As a man in exile, Hugo can anticipate and think of modernity and its modes of impossible homogeneity, in the constant diversity of that untamable Caribbean. This reflection can be expressed, among several other evocations, with the symbolic use of the reticula whose origin refers to the spaces of hygiene, but is additionally associated, here, to those impossible limits of modern rigour on the multiple Caribbean, scattered in languages and cultures. Asking Hugo for the other symbols can be, more than a key to his work, an opportunity to build multiple readings of it. When I did it, the only thing that came out was an amazing amount of relationships, which made the reading of the corpus of his work similar to the reading of a hypertext.

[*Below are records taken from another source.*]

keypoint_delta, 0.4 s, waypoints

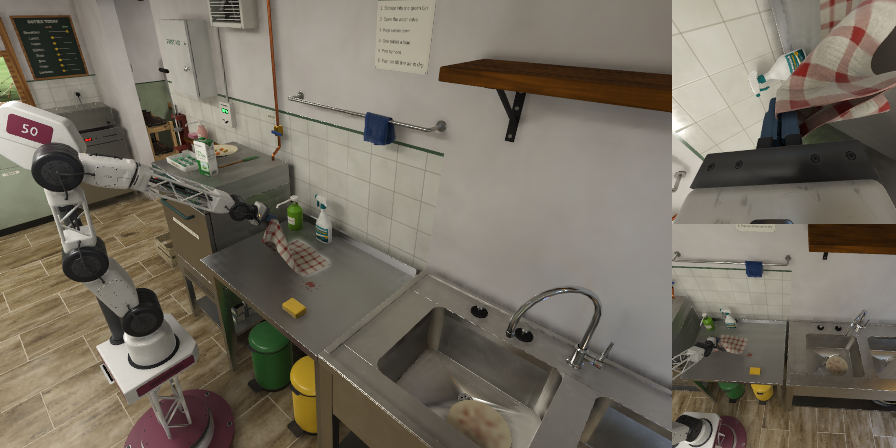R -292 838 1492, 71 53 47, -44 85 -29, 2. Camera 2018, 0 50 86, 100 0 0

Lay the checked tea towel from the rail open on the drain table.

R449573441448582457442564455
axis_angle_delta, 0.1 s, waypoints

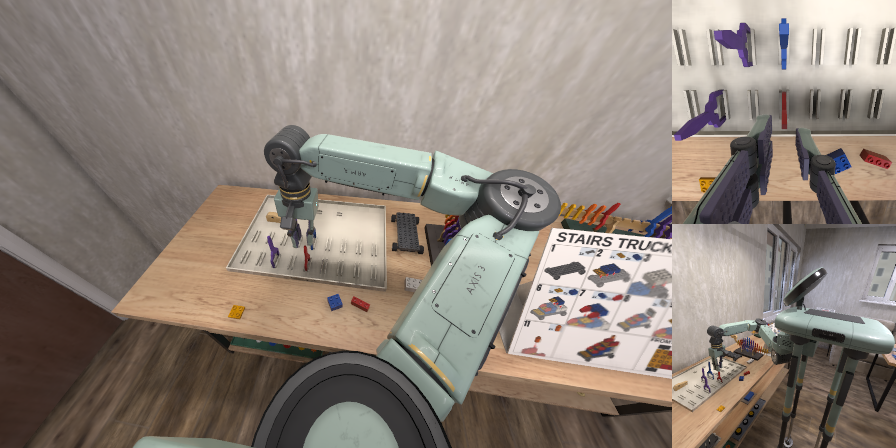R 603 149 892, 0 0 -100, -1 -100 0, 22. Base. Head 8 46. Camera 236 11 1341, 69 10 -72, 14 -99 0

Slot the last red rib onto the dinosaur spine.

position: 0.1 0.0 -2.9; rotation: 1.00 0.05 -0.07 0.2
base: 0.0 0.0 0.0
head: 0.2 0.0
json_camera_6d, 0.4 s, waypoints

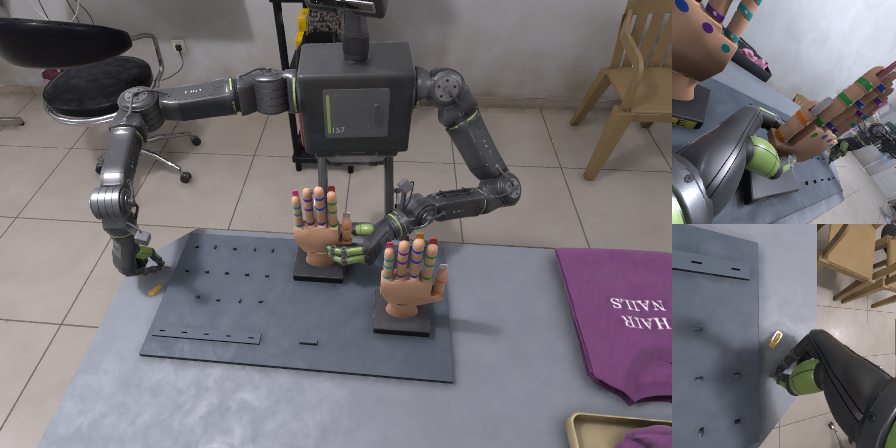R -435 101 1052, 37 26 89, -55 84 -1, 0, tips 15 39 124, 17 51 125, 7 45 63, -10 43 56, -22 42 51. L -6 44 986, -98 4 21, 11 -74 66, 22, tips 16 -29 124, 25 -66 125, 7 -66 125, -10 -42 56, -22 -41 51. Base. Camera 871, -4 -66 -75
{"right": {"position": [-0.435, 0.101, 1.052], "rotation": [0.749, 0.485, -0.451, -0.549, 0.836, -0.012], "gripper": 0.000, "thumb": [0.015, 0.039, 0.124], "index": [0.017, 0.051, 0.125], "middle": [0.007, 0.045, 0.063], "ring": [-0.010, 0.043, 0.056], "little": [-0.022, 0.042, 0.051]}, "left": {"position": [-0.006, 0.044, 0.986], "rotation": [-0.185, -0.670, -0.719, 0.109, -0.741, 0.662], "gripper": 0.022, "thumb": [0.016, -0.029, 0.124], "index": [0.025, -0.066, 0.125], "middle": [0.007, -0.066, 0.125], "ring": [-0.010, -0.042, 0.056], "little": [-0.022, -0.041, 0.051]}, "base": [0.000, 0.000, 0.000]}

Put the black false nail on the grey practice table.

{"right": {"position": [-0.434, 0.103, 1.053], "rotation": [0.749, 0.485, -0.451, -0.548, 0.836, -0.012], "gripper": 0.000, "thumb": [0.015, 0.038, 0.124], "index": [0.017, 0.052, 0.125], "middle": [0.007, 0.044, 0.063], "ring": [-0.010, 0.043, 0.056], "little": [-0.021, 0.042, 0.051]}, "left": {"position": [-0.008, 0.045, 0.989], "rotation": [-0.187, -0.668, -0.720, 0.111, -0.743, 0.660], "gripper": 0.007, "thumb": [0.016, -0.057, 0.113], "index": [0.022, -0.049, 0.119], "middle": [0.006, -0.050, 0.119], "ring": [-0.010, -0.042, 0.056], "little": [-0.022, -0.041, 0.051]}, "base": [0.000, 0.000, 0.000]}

The oneiric or narcotic images, the façades and back stores metaphorically associated with tables and domestic spaces. The raw material of a smeared flower, the transit of assembled bodies and the substances of the Caribbean, lined by the sea and overflowing the square, normative regimes. From homosexuality to heteropatriarchy, as recto and verso of one and the same place: masculinity. Liquid that can be either seminal extraction or raw material for some hallucinogenic; mouths that are ani. Plants that are phalli, phalli that are chewable although not edible vegetables. Memories clinging to commercial brands linked to the representation of mementoes. Parallel worlds of the order and the forms of politeness and desire rid from their restrictions, as if transparency would interfere with the persistency of the separation between the public and the private spheres. Revulsion and desire; filth and hygiene. Order and overflow.
There are no opposites in a world built to show us the impossible limits between the inside and the outside, in a world that wants to tell us something about the territorial transit of the most intimate experience.
Carmen Alicia Di Pasquale. Los tránsitos de Hugo Palmar. Texto Vrijheid van de gast. 2019.